Orr knows the figures better than most. Last year about 100,000 homes were built in Britain, but most experts agree there is a need to build about 250,000 homes a year to cater for the country’s burgeoning population.
The government’s new framework recognises this shortfall, instructing local authorities to update their five-year house-building plans and to increase their construction targets by 20%. Although only a draft, it is already governing decisions. Planning officers have been told to recognise that it is of “material consideration” when considering applications. Decisions that have been rejected are being reprised as developers anticipate that the coalition’s pro-growth development strategy will allow them to override previous objections.
This is the concern of locals in Slad Valley, Gloucestershire – Laurie Lee country – close to where Barratt Homes hopes to build 48 houses, 30% of which will be allocated to affordable housing.

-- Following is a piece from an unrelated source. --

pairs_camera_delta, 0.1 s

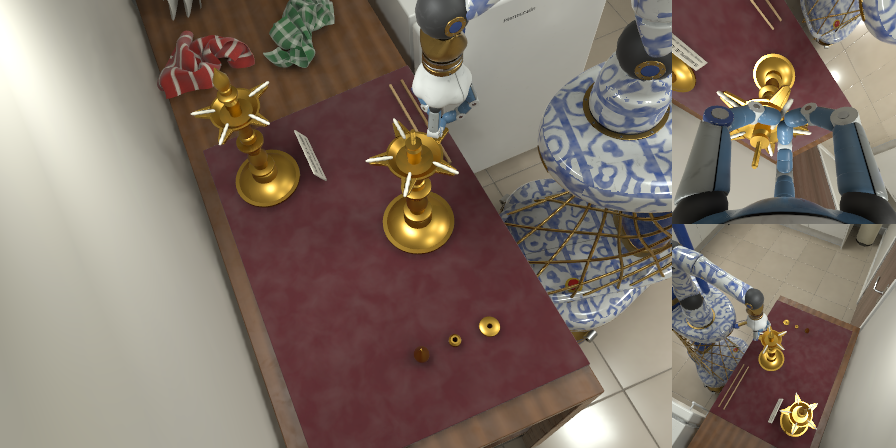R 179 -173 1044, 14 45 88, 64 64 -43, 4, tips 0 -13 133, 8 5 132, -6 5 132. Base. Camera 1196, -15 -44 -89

Stroud council rejected the plan, but the new framework suggests the development could yet see the green light.
“It’s almost certain they will appeal,” said Geoffrey Murray, chairman of the Stroud district branch of the Campaign to Protect Rural England (CPRE). “They [the developers] know that the council have got to hit these 20% extra targets.”
Crucially, it has been estimated that as few as 5% of councils will have up-to-date development plans by next April when the new framework is due to come into force. This is important. The government has signalled that councils failing to meet the deadline will be assumed to be in favour of a “permissive planning system”. Or, as John Howell MP, parliamentary private secretary to Greg Clark, the minister of state for decentralisation, explained in January, developers will be able to build “what they like, where they like and when they like”, provided they meet new planning guidelines.
Unsurprisingly, conservation groups have expressed alarm at the “permissive” emphasis, which they believe is driven chiefly by the Treasury. The likes of the National Trust and the CPRE are alarmed that the framework dispenses with guidance stressing development of brownfield sites should come before greenfield, and that it contains no commitment to respect the “intrinsic value” of the countryside. As a result, they warn developers will “cherry-pick” cheaper greenfield sites at the expense of brownfield. Greenery around towns and villages will simply disappear, they say.
But it will not happen without a fight. The National Trust is canvassing its 3.7 million members as it prepares its response. Prominent campaigners, such as comedian Griff Rhys Jones, have joined the fray, warning the new framework will “slash, burn and rampage through current planning laws”. There is talk that the escalating row will go the way of the government’s attempts to sell off the nation’s forests.
So far the government has dismissed the objections, claiming the framework reiterates a commitment to protecting the greenbelt and areas of outstanding natural beauty. Planning minister Bob Neill has gone as far to suggest the objections are the work of a “carefully choreographed smear campaign by leftwingers based in the national headquarters of pressure groups” – a charge rejected by those at whom it was targeted.
“We are not against development,” said Shaun Spiers, chief executive of the CPRE, who is critical of Labour for not providing an “adequate response” to the row. “We accept planning needs to be streamlined. But there’s no evidence this framework will kickstart the economy. Where is the advantage in introducing the sort of planning system seen in Portugal, Greece and Ireland?”
Orr rejects the concerns: “This will not result in a concreting over of the countryside. Period.” But many Tory backbenchers are aware that the row could affect their core support and it is rumoured that the government will seek an NHS-style “listening exercise” in the autumn to try to defuse the situation. The government knows it is not the leftwingers it needs to fear. It is middle England. And it’s ready for a fight.